A very classic example is the US motorbike corporation Harley-Davidson, which can be characterized as a corporation with a strong brand that understands the necessity to cultivate the immaterial values of the corporation ([10], p. 66).Footnote 6 Even though it does not necessarily produce superior motorbike products, a Harley-Davidson motorcycle is considered as much more than a simple motorbike. It rather signifies a lifestyle, an identity, the key to freedom, and the American dream. At a time when the corporation was about to go bankrupt, Harley-Davidson invented a new strategy where the firm focused on brand value, or what we may call the religious and emotional image of the corporation. The firm worked actively to link customers and employees emotionally to the firm as a part of the Harley-Davidson community – or perhaps disciples of its congregation.

Kunde draws our attention to the branding and strategy of the cosmetics company Body Shop. Body Shop is a company that has been able to combine a political message with religious content in the image of its products.
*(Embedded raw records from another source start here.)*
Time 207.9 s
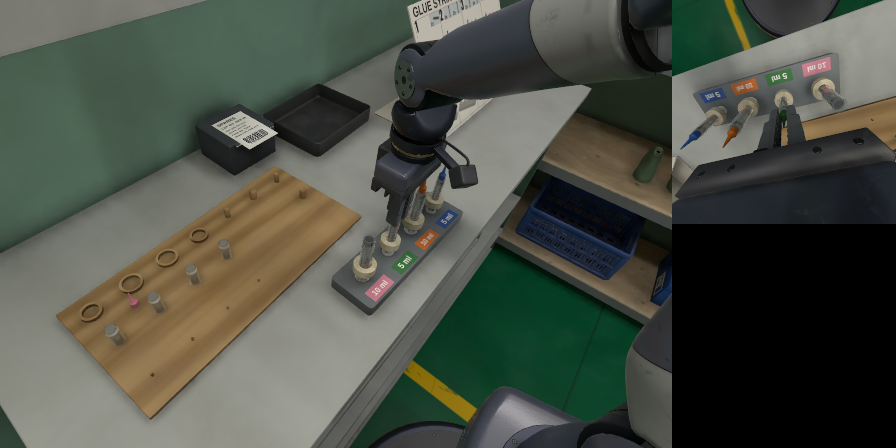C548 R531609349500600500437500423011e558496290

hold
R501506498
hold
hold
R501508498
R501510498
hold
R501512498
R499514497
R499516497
The Body Shop brand not only represents a company selling cosmetics; it is a knowledge-based enterprise that uses its products to spur environmental consciousness and market a lifestyle among its customers ([10], p. 66). With the concept of “caring cosmetics,” Body Shop has given cosmetic products a specific brand value for customers, and the firm uses its products as a signal of political values and ideals with a strong emotional content. In this sense, Body Shop turns its green profile into a religion.

We can mention many other examples of companies that have worked to articulate immaterial values in order to increase the emotional significance of their firms and their products for customers and, consequently, have also intensified employee motivation. According to the strategy of corporate religion, it is the task of the firm to link the customers to the corporation religiously by emphasizing that the products of the firm are expressions of attitudes and values. In this context, corporations are organizing events that are also other initiatives to ensure the loyalty and emotional binding of individuals to the firm (e.g., by making slogans that promote an image of the firm that contributes to a lifestyle).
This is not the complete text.